His 21 assists over four games have come at the expense of 20 turnovers.
“It was definitely a change for me, compared to what I’d been doing in past years,” Pierre-Louis said. “It was just shaking the rust off and me becoming more comfortable doing it.”
He is majoring in history and psychology. He said he may pursue law school after his basketball career is completed. The fashion industry is another option.
Pierre-Louis has put his dreams of an NBA career on the back burner, even while they’re reaching full boil with recent UCSB graduates Gabe Vincent and Miles Norris.
Love from a Laker
Vincent signed a three-year, $33 million contract with the Los Angeles Lakers over the summer after helping the Miami Heat reach the NBA finals.
“I love Gabe,” Pierre-Louis said. “Gabe talks to me and makes sure I’m good.
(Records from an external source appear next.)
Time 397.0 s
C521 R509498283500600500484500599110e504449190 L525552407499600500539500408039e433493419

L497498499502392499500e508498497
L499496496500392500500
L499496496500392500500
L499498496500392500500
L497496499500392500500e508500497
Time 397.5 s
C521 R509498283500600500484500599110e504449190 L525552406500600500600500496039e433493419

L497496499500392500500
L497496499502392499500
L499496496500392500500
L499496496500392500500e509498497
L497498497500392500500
He follows the Gauchos, and it’s great.
“It shows what type of program this is — and what a close-knit family it is. We do a lot as a team with the community.”

Vincent has maintained close ties to UCSB’s program despite having graduated five years ago.
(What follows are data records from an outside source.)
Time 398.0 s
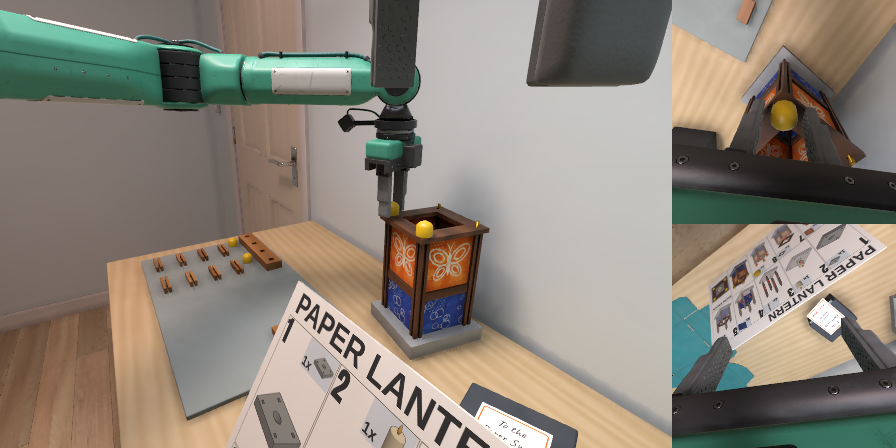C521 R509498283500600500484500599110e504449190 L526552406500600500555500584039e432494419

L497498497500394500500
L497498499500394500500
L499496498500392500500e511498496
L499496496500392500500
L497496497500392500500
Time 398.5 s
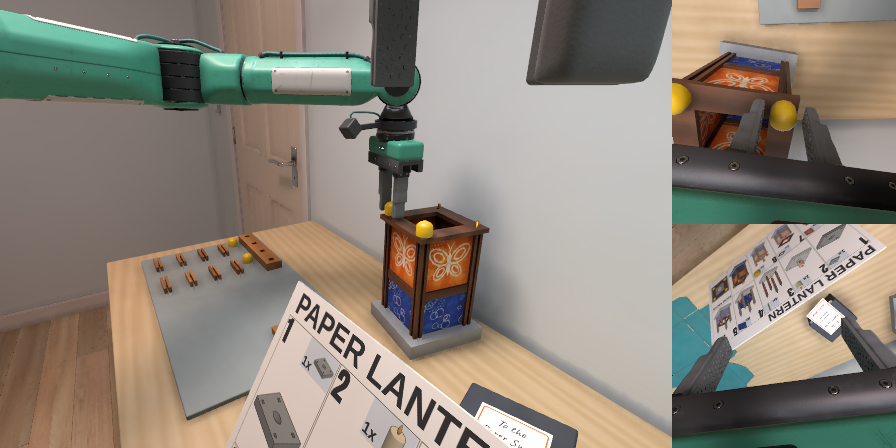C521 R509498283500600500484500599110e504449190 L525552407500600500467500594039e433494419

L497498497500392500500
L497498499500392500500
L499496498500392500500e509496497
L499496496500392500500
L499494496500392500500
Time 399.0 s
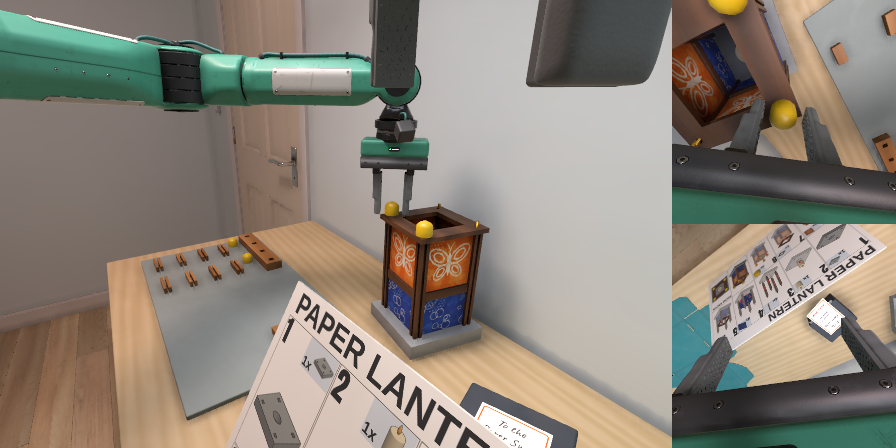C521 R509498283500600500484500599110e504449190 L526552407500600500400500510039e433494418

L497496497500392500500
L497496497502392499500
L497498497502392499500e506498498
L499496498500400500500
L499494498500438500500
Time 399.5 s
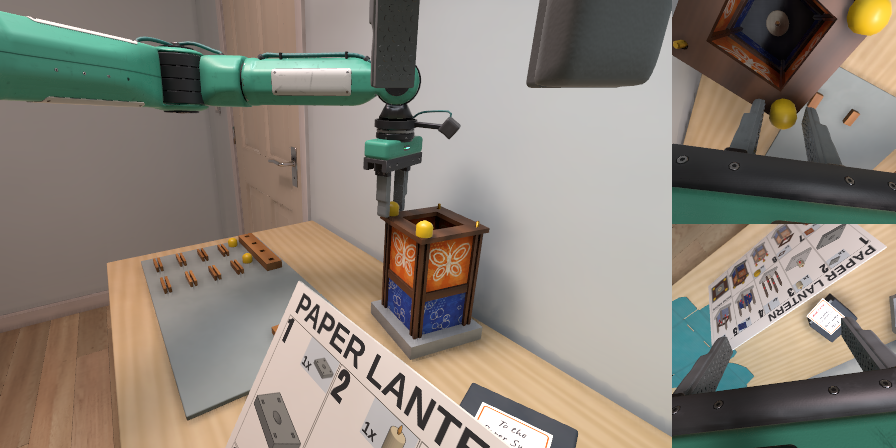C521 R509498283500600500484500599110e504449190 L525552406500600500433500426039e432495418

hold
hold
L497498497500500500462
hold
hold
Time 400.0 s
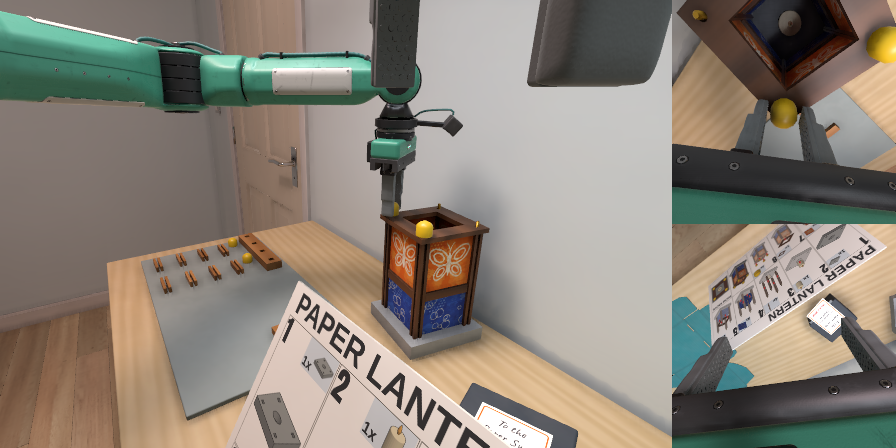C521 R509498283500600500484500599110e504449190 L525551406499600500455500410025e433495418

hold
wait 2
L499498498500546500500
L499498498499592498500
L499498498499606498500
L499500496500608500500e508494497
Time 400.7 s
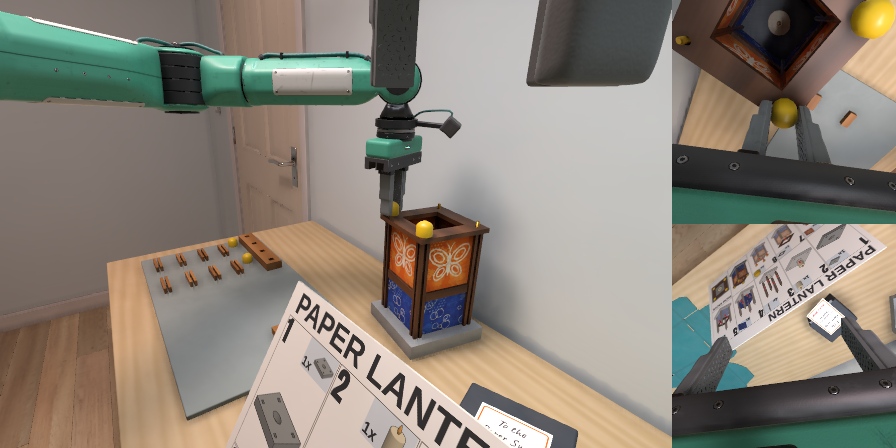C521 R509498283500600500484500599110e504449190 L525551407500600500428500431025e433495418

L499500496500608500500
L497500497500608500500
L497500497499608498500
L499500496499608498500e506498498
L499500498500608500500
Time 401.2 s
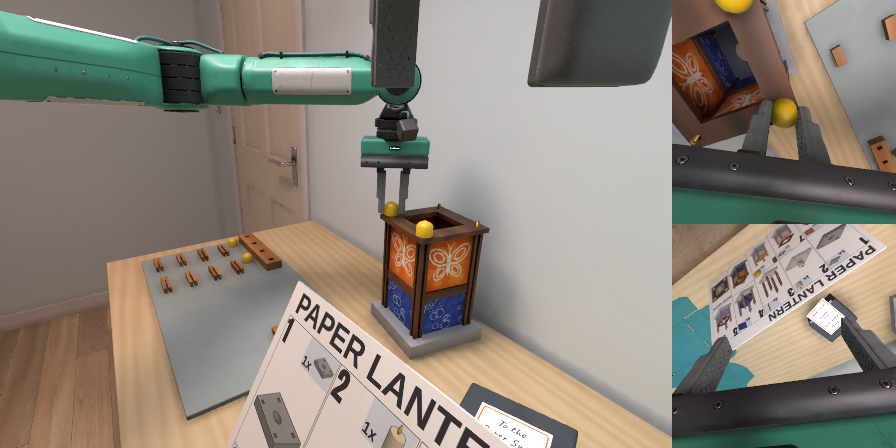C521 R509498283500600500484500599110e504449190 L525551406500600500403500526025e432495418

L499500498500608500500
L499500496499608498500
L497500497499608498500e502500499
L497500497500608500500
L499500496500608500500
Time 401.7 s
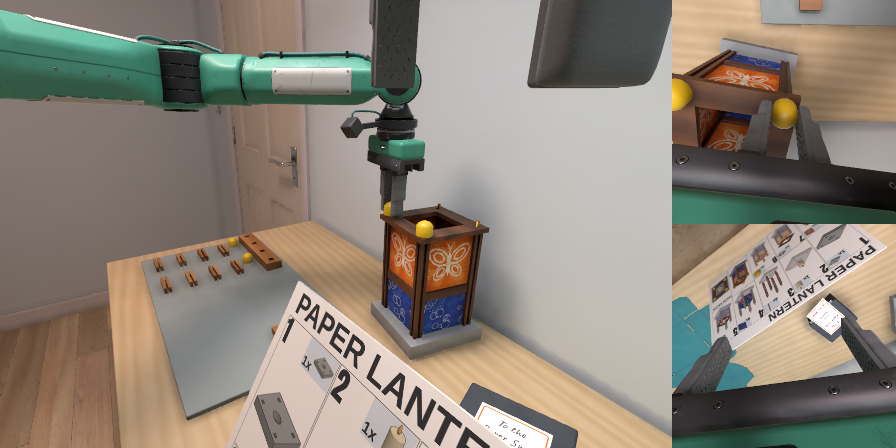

“Gabe Vincent is a great person to show that we have a great brotherhood because he’s constantly around, talking to us,” Pierre-Louis said. “He texts me.
“When I was wearing his No. 2, he was making sure it was in good hands. He’s a good big brother and a good mentor.”
Pierre-Louis, switched to No. 1 last year, gifting No. 2 to Andre Kelly as a welcoming gesture when the veteran center arrived from Cal as a graduate transfer.
Although Kelly’s favorite was 22, that jersey number had been retired long ago in honor of Gaucho alumnus Brian Shaw, a former NBA star and now an assistant coach with the Los Angeles Clippers.
Pierre-Louis admitted unashamedly that he cried after hearing that Norris had signed a two-way contract with the NBA’s Atlanta Hawks after graduating last June.
“That’s my best friend,” he explained. “The countless hours he put in, the ups and downs we both had emotionally, how bad we both want it … I knew he wanted it so bad.
“Getting there and watching him do it … it made me feel like I did, too, because that’s how close we are here.
“Hopefully I’ll get to fulfill my own dreams some day. It’s a kid’s dream.”
But Pierre-Louis remains steadfast with Plan C. He’s got one more growing season to go at UCSB.